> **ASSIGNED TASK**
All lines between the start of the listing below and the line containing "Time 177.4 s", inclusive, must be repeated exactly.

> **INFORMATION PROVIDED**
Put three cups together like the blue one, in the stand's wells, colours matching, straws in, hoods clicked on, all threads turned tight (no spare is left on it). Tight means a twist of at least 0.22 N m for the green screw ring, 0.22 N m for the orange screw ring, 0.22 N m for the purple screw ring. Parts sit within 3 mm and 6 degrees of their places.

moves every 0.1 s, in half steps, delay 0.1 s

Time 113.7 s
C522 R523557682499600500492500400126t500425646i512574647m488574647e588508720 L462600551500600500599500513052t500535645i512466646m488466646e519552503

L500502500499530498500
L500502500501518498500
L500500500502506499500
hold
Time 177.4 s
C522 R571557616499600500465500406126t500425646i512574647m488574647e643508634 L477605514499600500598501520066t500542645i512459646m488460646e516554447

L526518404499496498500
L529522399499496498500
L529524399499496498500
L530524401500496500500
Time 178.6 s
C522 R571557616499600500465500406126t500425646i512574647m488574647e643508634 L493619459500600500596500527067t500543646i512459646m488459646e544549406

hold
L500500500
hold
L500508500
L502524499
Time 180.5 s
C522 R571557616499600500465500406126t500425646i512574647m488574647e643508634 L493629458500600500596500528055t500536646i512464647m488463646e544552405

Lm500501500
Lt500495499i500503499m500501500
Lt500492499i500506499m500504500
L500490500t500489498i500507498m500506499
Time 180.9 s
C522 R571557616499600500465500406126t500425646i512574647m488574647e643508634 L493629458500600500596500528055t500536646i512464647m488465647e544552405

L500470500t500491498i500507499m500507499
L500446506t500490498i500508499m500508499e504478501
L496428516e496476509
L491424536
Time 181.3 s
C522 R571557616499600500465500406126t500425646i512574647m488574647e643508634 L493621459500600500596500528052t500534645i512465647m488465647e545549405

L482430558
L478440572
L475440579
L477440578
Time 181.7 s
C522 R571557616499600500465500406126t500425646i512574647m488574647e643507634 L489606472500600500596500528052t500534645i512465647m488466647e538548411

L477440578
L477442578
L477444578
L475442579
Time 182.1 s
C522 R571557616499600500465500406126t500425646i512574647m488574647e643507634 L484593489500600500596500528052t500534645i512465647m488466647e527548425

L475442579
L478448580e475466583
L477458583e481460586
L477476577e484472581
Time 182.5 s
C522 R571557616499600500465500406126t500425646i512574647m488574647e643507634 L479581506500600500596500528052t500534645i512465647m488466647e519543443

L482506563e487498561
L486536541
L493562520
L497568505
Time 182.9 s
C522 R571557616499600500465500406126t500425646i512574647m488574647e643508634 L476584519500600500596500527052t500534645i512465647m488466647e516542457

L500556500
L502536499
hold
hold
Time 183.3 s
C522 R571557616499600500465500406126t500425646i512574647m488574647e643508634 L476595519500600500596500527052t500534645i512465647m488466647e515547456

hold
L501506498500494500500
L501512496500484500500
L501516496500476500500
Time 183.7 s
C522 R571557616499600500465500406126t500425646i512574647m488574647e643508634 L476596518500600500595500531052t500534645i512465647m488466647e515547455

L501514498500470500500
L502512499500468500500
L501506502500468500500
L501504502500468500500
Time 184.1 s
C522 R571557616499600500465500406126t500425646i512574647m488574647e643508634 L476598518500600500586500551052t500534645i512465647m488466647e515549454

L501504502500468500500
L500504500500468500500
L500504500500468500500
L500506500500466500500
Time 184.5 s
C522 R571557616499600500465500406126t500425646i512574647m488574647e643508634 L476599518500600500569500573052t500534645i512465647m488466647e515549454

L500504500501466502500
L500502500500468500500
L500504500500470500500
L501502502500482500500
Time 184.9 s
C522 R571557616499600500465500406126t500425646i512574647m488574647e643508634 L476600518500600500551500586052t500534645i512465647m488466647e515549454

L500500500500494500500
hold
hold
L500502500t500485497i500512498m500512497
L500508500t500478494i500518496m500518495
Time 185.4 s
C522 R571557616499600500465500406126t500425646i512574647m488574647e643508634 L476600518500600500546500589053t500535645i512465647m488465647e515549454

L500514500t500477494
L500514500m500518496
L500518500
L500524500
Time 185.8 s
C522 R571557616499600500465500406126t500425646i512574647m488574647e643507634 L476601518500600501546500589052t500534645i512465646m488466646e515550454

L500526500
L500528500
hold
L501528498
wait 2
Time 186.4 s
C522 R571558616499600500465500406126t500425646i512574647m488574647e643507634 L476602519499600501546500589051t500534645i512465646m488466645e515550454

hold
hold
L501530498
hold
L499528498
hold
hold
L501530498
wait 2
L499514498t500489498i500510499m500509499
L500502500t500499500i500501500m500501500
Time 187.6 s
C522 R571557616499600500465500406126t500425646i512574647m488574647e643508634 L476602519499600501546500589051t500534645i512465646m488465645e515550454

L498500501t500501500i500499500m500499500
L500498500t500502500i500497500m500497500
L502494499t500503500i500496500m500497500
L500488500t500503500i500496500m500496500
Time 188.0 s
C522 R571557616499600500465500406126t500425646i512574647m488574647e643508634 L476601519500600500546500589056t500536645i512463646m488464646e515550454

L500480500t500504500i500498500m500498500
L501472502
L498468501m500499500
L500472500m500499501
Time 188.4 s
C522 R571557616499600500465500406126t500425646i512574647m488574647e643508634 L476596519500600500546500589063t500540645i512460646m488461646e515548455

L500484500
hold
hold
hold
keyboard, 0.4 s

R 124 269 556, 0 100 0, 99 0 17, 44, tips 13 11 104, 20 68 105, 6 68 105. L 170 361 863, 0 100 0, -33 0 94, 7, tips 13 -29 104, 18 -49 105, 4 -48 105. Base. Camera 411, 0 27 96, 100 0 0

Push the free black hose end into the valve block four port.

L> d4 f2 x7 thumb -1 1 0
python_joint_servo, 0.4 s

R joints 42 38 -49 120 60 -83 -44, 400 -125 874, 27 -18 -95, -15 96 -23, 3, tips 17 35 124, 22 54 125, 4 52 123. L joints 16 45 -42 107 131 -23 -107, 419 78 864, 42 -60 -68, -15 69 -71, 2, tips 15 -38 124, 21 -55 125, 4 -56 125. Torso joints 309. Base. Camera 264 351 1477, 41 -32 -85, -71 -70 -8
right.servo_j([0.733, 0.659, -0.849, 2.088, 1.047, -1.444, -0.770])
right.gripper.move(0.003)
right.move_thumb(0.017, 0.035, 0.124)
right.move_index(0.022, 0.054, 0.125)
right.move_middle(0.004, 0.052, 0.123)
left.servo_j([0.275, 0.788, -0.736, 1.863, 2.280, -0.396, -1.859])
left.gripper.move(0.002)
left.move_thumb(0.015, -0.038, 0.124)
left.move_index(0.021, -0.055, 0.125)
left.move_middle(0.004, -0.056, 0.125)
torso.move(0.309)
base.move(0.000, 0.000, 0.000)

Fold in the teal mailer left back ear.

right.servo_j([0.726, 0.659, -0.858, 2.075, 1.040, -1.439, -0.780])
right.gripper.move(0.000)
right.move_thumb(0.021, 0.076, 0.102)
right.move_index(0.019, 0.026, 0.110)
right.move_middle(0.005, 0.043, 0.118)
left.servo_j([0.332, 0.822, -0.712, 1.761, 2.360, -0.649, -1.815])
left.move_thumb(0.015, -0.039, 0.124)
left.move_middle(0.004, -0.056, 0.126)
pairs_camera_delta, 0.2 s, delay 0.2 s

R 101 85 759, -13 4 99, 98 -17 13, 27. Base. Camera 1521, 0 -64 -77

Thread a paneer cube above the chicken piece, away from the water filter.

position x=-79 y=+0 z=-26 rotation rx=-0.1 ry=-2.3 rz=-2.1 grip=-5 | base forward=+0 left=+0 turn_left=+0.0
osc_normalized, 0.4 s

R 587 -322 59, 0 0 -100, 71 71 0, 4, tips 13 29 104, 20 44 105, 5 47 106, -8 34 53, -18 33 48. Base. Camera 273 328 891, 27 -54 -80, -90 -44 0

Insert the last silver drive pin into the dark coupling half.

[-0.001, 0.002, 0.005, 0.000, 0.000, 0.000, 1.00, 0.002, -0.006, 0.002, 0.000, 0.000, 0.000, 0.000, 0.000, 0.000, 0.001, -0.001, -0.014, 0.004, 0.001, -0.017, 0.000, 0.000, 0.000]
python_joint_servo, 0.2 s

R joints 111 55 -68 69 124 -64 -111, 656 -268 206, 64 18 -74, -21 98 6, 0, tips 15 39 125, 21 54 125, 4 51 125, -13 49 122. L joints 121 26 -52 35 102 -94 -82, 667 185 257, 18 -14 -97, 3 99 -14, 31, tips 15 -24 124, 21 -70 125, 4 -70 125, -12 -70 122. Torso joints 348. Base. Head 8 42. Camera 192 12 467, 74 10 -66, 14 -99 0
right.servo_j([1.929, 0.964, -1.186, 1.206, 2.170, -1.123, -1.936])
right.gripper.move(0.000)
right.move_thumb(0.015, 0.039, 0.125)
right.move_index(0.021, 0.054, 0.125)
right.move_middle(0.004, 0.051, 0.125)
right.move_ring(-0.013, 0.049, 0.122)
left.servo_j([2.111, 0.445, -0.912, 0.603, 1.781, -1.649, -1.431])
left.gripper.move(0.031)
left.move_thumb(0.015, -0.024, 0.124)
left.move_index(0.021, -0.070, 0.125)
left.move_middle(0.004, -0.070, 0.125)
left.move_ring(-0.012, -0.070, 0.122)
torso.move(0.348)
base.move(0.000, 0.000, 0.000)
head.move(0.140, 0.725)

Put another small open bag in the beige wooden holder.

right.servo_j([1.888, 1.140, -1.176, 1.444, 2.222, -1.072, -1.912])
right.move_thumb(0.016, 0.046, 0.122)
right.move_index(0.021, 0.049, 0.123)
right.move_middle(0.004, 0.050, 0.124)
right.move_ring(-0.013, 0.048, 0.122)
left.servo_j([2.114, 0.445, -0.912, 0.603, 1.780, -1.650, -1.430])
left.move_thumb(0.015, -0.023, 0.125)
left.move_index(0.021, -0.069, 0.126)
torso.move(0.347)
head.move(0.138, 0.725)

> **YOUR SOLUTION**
Put three cups together like the blue one, in the stand's wells, colours matching, straws in, hoods clicked on, all threads turned tight (no spare is left on it). Tight means a twist of at least 0.22 N m for the green screw ring, 0.22 N m for the orange screw ring, 0.22 N m for the purple screw ring. Parts sit within 3 mm and 6 degrees of their places.

moves every 0.1 s, in half steps, delay 0.1 s

Time 113.7 s
C522 R523557682499600500492500400126t500425646i512574647m488574647e588508720 L462600551500600500599500513052t500535645i512466646m488466646e519552503

L500502500499530498500
L500502500501518498500
L500500500502506499500
hold
Time 177.4 s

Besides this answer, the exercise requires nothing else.